Dopo aver terminato la
lettura sono andato a cercare in rete qualche recensione di questo nuovissimo Montalbano e sono rimasto stupito nel
trovarle tutte positive. Addirittura un totale di 4.4 su Ibs. Sono rimasto stupito perché secondo me, pur essendo un
romanzo leggibile (per uno che non si spaventa di fronte al dialetto siciliano
strettissimo), e moderatamente piacevole, con tutta probabilità è il peggior Montalbano che mi è
capitato di leggere fino a questo momento.
E sì che io sono un
ammiratore di Salvo Montalbano e
delle sue avventure, e Andrea Camilleri
mi sta pure simpatico, anche se non ci ho mai parlato di pirsona pirsonalmente.

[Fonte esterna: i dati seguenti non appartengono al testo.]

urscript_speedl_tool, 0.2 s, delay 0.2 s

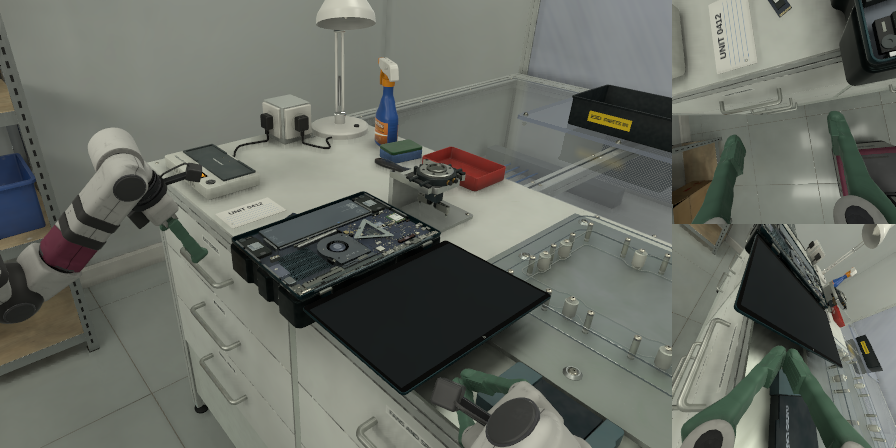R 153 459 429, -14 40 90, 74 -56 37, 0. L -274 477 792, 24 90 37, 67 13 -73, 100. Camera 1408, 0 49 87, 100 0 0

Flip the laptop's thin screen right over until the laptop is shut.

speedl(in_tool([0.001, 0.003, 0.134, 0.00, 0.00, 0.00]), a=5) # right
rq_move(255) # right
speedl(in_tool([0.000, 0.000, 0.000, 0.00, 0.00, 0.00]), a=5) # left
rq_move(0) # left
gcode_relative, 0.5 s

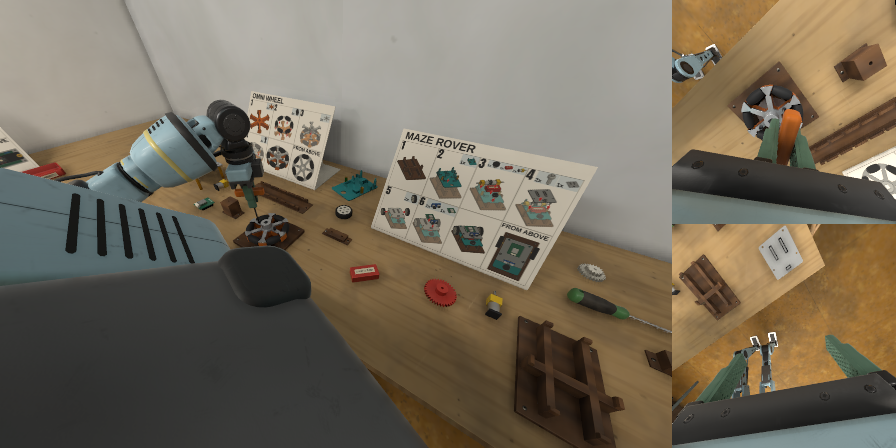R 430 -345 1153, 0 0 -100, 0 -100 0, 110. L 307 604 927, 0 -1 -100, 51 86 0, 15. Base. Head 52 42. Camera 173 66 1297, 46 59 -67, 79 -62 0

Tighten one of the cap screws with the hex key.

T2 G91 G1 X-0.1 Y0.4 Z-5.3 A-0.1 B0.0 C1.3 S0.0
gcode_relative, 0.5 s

Ma non posso proprio tacere
di aver trovato questo romanzo scialbo e insignificante, abborracciato nella
costruzione e stereotipato come un sorriso di Berlusconi: le gag innescate da
Catarella sono fotocopiate e tirate via, dei sogni premonitori all’inizio della
narrazione ormai siamo stufi, così come siamo stufi della storia con Livia che
in questa puntata regredisce ad un livello stucchevole quale non ci si
aspetterebbe da un Montalbano nel pieno possesso delle sue doti intellettuali.
Invece di piantarla, come tutti noi ci augureremmo che facesse, il commissario
si lascia intenerire dall’abisso di disperazione nel quale la fidanzata è
caduta in seguito alla morte del figlio adottivo, fino a che lei non si
risolleva e torna ad essere allegra non per merito del suo uomo, ma grazie a…
un cane. Pur amando i cani, se fossi Montalbano questa costituirebbe una buona
occasione per un sano mavatteneunpoaff… e chi s’è visto s’è visto. E invece lui
corre a trovarli, lei e il cane, pieno d’amore e di comprensione, probabilmente
facendo contente tutte le lettrici di Camilleri situate oltre gli ‘anta.
La costruzione della storia
può anche filare, se non fosse che il lettore smaliziato si accorge
immediatamente di un particolare aspetto della vicenda (non vi posso dire
quale…) del quale il commissario si rende conto solo verso la fine del libro, e
per tutto il tempo non fa che domandarsi (il lettore): ma non lo vede?
Possibile che non se ne accorge? È talmente lampante! E finalmente anche
Montalbano ci arriva dopo una serie di illuminazioni.
Ma c’è una cosa che vi
dico, andando contro il principio che mi sono imposto di non raccontare mai la
trama di un libro: il lato peggiore del romanzo, l’errore macroscopico nel
quale è caduto Camilleri forse sentendosi forte della notorietà del suo
personaggio. Qual’è secondo voi lo sbaglio più grave che si può commettere
scrivendo un romanzo giallo?
Ve lo dico io: far
commettere l’assassinio da una persona che non è mai comparsa nel corso della
narrazione e che appare solo alla fine in tempo per prendersi la colpa. È come
se Roger Ackroyd risultasse
ammazzato da uno che passava lì per caso. Inammissibile: in un buon giallo
l’assassino deve sempre far parte
del cast dei personaggi principali ed
entrare in gioco fin dall’inizio.
Purtroppo, invece, in
questo La piramide di fango il
responsabile di tutto risulta proprio uno che compare di persona solo nelle
ultime pagine e del quale poco si era sentito parlare prima, sommando quindi un’altra
delusione alle precedenti.
Come concludere? Comunque
in fondo ci sono arrivato, e non è bastata l’insoddisfazione provata per farmi
decidere di non acquistare un prossimo Montalbano.